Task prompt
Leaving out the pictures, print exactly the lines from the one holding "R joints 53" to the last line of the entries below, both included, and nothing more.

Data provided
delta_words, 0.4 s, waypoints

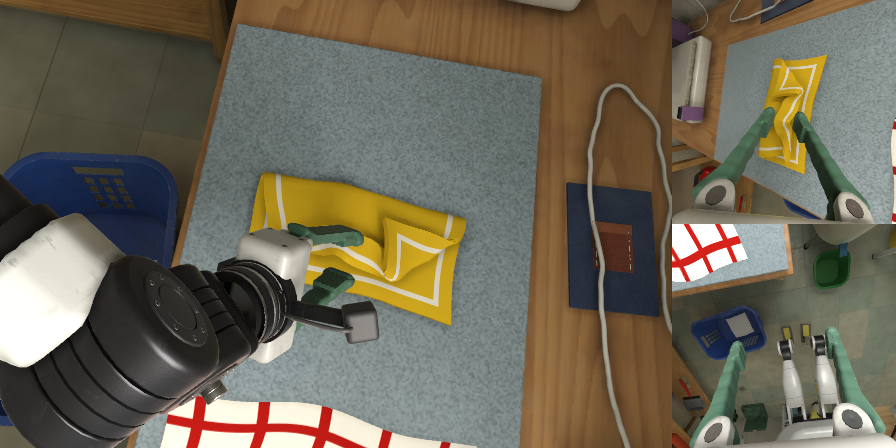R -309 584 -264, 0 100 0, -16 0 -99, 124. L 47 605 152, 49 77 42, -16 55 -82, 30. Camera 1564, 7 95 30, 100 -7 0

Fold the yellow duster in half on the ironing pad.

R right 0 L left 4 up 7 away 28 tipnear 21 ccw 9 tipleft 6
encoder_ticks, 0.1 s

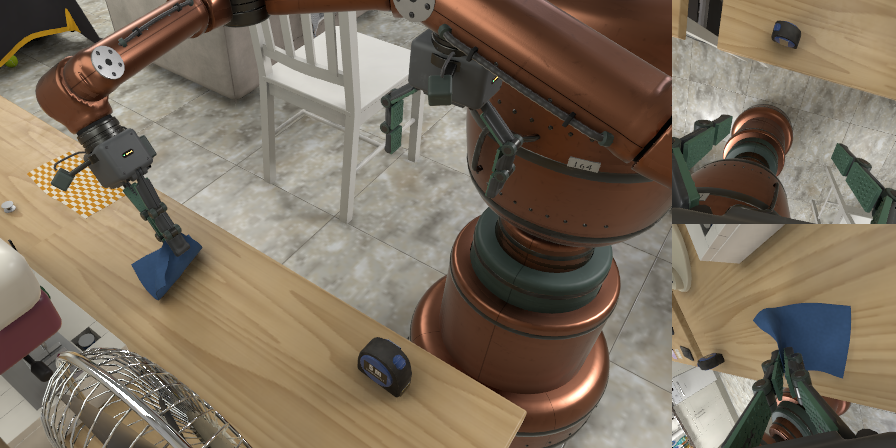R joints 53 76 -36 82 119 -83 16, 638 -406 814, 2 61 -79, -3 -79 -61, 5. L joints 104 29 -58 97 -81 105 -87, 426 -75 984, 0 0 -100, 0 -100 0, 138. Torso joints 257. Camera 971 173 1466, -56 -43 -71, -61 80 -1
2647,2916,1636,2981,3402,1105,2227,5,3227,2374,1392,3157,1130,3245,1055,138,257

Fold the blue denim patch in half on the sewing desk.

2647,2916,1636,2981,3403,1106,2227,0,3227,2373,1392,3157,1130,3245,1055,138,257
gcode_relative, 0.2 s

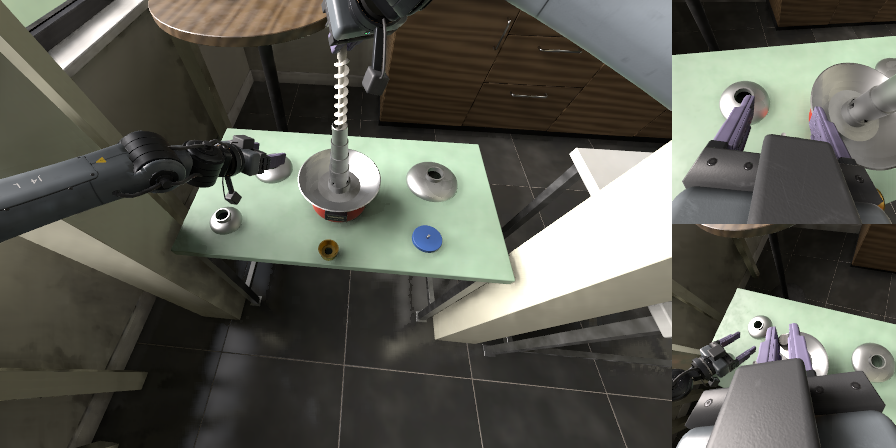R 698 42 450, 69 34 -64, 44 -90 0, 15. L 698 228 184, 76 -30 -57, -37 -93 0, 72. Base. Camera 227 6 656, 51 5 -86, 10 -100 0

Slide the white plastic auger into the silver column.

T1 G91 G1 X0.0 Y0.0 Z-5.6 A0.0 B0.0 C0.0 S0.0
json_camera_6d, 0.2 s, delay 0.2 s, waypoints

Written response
R joints 53 76 -36 82 119 -83 16, 638 -406 814, 2 61 -79, -3 -79 -61, 5. L joints 104 29 -58 97 -81 105 -87, 426 -75 984, 0 0 -100, 0 -100 0, 138. Torso joints 257. Camera 971 173 1466, -56 -43 -71, -61 80 -1
2647,2916,1636,2981,3402,1105,2227,5,3227,2374,1392,3157,1130,3245,1055,138,257

Fold the blue denim patch in half on the sewing desk.

2647,2916,1636,2981,3403,1106,2227,0,3227,2373,1392,3157,1130,3245,1055,138,257
gcode_relative, 0.2 s

R 698 42 450, 69 34 -64, 44 -90 0, 15. L 698 228 184, 76 -30 -57, -37 -93 0, 72. Base. Camera 227 6 656, 51 5 -86, 10 -100 0

Slide the white plastic auger into the silver column.

T1 G91 G1 X0.0 Y0.0 Z-5.6 A0.0 B0.0 C0.0 S0.0
json_camera_6d, 0.2 s, delay 0.2 s, waypoints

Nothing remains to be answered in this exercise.